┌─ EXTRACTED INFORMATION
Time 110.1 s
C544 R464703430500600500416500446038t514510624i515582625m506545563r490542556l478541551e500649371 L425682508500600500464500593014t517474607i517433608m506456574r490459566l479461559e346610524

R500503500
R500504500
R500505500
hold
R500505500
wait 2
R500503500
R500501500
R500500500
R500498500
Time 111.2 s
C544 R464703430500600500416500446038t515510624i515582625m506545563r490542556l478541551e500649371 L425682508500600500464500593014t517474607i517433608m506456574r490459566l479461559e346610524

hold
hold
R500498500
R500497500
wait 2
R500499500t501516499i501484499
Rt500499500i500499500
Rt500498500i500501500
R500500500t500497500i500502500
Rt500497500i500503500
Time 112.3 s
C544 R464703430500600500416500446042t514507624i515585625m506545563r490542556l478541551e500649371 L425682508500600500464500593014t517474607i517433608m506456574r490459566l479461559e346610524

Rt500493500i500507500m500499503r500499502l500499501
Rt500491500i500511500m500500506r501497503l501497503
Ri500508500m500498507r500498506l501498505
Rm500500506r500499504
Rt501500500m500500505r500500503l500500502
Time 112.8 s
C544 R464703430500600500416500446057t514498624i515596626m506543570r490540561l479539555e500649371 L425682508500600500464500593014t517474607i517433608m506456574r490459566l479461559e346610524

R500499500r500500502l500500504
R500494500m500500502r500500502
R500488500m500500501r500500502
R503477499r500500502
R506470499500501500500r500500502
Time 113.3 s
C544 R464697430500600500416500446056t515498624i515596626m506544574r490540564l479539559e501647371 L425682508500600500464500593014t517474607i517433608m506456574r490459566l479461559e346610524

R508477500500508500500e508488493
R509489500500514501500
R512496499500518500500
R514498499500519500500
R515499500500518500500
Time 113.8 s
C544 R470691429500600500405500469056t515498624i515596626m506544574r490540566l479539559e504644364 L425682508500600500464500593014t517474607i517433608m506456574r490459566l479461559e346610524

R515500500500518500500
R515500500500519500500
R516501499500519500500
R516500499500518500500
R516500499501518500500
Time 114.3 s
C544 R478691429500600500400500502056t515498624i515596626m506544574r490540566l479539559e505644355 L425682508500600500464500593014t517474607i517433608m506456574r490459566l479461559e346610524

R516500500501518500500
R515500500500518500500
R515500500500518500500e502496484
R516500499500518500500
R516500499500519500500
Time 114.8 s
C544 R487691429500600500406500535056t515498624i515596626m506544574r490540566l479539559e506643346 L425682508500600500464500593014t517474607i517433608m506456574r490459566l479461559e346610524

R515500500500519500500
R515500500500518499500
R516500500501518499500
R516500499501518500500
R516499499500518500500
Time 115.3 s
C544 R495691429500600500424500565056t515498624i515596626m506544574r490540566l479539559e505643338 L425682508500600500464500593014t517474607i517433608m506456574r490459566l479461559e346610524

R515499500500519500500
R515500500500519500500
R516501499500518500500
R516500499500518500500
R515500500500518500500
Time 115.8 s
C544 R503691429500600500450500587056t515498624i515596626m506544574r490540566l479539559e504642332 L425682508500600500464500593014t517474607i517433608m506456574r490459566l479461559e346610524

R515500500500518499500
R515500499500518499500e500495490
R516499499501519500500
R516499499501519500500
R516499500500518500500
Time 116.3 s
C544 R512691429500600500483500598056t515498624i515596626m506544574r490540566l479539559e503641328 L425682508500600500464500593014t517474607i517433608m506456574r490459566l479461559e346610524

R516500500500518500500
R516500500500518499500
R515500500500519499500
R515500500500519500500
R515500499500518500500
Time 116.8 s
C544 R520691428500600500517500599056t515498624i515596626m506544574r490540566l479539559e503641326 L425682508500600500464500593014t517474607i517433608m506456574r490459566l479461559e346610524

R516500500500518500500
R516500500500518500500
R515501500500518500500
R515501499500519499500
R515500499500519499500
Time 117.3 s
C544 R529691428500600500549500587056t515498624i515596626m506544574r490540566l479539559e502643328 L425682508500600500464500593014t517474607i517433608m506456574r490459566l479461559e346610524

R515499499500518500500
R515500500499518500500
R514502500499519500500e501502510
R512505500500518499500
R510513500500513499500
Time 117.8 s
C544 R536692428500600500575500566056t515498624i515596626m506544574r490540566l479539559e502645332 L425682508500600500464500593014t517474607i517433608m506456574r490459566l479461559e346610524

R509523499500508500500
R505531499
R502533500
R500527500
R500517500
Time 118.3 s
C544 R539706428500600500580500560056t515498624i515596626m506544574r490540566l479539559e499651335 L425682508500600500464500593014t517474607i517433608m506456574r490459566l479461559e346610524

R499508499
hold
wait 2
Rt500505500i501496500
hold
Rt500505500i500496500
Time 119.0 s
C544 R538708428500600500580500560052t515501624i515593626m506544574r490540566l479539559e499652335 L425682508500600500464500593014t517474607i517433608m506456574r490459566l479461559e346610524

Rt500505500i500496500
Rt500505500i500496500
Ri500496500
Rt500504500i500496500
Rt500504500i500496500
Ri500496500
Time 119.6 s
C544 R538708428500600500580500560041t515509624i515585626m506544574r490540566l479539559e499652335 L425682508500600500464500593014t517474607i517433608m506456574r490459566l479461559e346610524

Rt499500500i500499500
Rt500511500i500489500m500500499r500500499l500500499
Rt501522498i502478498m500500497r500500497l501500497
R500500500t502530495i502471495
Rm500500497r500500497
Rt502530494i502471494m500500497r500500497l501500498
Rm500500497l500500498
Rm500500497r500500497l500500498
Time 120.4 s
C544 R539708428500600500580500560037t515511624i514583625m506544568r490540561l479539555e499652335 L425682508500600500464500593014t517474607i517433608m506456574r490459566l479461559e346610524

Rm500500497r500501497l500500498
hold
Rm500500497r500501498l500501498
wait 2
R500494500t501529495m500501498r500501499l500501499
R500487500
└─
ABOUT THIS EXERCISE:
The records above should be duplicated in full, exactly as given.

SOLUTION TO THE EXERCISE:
Time 110.1 s
C544 R464703430500600500416500446038t514510624i515582625m506545563r490542556l478541551e500649371 L425682508500600500464500593014t517474607i517433608m506456574r490459566l479461559e346610524

R500503500
R500504500
R500505500
hold
R500505500
wait 2
R500503500
R500501500
R500500500
R500498500
Time 111.2 s
C544 R464703430500600500416500446038t515510624i515582625m506545563r490542556l478541551e500649371 L425682508500600500464500593014t517474607i517433608m506456574r490459566l479461559e346610524

hold
hold
R500498500
R500497500
wait 2
R500499500t501516499i501484499
Rt500499500i500499500
Rt500498500i500501500
R500500500t500497500i500502500
Rt500497500i500503500
Time 112.3 s
C544 R464703430500600500416500446042t514507624i515585625m506545563r490542556l478541551e500649371 L425682508500600500464500593014t517474607i517433608m506456574r490459566l479461559e346610524

Rt500493500i500507500m500499503r500499502l500499501
Rt500491500i500511500m500500506r501497503l501497503
Ri500508500m500498507r500498506l501498505
Rm500500506r500499504
Rt501500500m500500505r500500503l500500502
Time 112.8 s
C544 R464703430500600500416500446057t514498624i515596626m506543570r490540561l479539555e500649371 L425682508500600500464500593014t517474607i517433608m506456574r490459566l479461559e346610524

R500499500r500500502l500500504
R500494500m500500502r500500502
R500488500m500500501r500500502
R503477499r500500502
R506470499500501500500r500500502
Time 113.3 s
C544 R464697430500600500416500446056t515498624i515596626m506544574r490540564l479539559e501647371 L425682508500600500464500593014t517474607i517433608m506456574r490459566l479461559e346610524

R508477500500508500500e508488493
R509489500500514501500
R512496499500518500500
R514498499500519500500
R515499500500518500500
Time 113.8 s
C544 R470691429500600500405500469056t515498624i515596626m506544574r490540566l479539559e504644364 L425682508500600500464500593014t517474607i517433608m506456574r490459566l479461559e346610524

R515500500500518500500
R515500500500519500500
R516501499500519500500
R516500499500518500500
R516500499501518500500
Time 114.3 s
C544 R478691429500600500400500502056t515498624i515596626m506544574r490540566l479539559e505644355 L425682508500600500464500593014t517474607i517433608m506456574r490459566l479461559e346610524

R516500500501518500500
R515500500500518500500
R515500500500518500500e502496484
R516500499500518500500
R516500499500519500500
Time 114.8 s
C544 R487691429500600500406500535056t515498624i515596626m506544574r490540566l479539559e506643346 L425682508500600500464500593014t517474607i517433608m506456574r490459566l479461559e346610524

R515500500500519500500
R515500500500518499500
R516500500501518499500
R516500499501518500500
R516499499500518500500
Time 115.3 s
C544 R495691429500600500424500565056t515498624i515596626m506544574r490540566l479539559e505643338 L425682508500600500464500593014t517474607i517433608m506456574r490459566l479461559e346610524

R515499500500519500500
R515500500500519500500
R516501499500518500500
R516500499500518500500
R515500500500518500500
Time 115.8 s
C544 R503691429500600500450500587056t515498624i515596626m506544574r490540566l479539559e504642332 L425682508500600500464500593014t517474607i517433608m506456574r490459566l479461559e346610524

R515500500500518499500
R515500499500518499500e500495490
R516499499501519500500
R516499499501519500500
R516499500500518500500
Time 116.3 s
C544 R512691429500600500483500598056t515498624i515596626m506544574r490540566l479539559e503641328 L425682508500600500464500593014t517474607i517433608m506456574r490459566l479461559e346610524

R516500500500518500500
R516500500500518499500
R515500500500519499500
R515500500500519500500
R515500499500518500500
Time 116.8 s
C544 R520691428500600500517500599056t515498624i515596626m506544574r490540566l479539559e503641326 L425682508500600500464500593014t517474607i517433608m506456574r490459566l479461559e346610524

R516500500500518500500
R516500500500518500500
R515501500500518500500
R515501499500519499500
R515500499500519499500
Time 117.3 s
C544 R529691428500600500549500587056t515498624i515596626m506544574r490540566l479539559e502643328 L425682508500600500464500593014t517474607i517433608m506456574r490459566l479461559e346610524

R515499499500518500500
R515500500499518500500
R514502500499519500500e501502510
R512505500500518499500
R510513500500513499500
Time 117.8 s
C544 R536692428500600500575500566056t515498624i515596626m506544574r490540566l479539559e502645332 L425682508500600500464500593014t517474607i517433608m506456574r490459566l479461559e346610524

R509523499500508500500
R505531499
R502533500
R500527500
R500517500
Time 118.3 s
C544 R539706428500600500580500560056t515498624i515596626m506544574r490540566l479539559e499651335 L425682508500600500464500593014t517474607i517433608m506456574r490459566l479461559e346610524

R499508499
hold
wait 2
Rt500505500i501496500
hold
Rt500505500i500496500
Time 119.0 s
C544 R538708428500600500580500560052t515501624i515593626m506544574r490540566l479539559e499652335 L425682508500600500464500593014t517474607i517433608m506456574r490459566l479461559e346610524

Rt500505500i500496500
Rt500505500i500496500
Ri500496500
Rt500504500i500496500
Rt500504500i500496500
Ri500496500
Time 119.6 s
C544 R538708428500600500580500560041t515509624i515585626m506544574r490540566l479539559e499652335 L425682508500600500464500593014t517474607i517433608m506456574r490459566l479461559e346610524

Rt499500500i500499500
Rt500511500i500489500m500500499r500500499l500500499
Rt501522498i502478498m500500497r500500497l501500497
R500500500t502530495i502471495
Rm500500497r500500497
Rt502530494i502471494m500500497r500500497l501500498
Rm500500497l500500498
Rm500500497r500500497l500500498
Time 120.4 s
C544 R539708428500600500580500560037t515511624i514583625m506544568r490540561l479539555e499652335 L425682508500600500464500593014t517474607i517433608m506456574r490459566l479461559e346610524

Rm500500497r500501497l500500498
hold
Rm500500497r500501498l500501498
wait 2
R500494500t501529495m500501498r500501499l500501499
R500487500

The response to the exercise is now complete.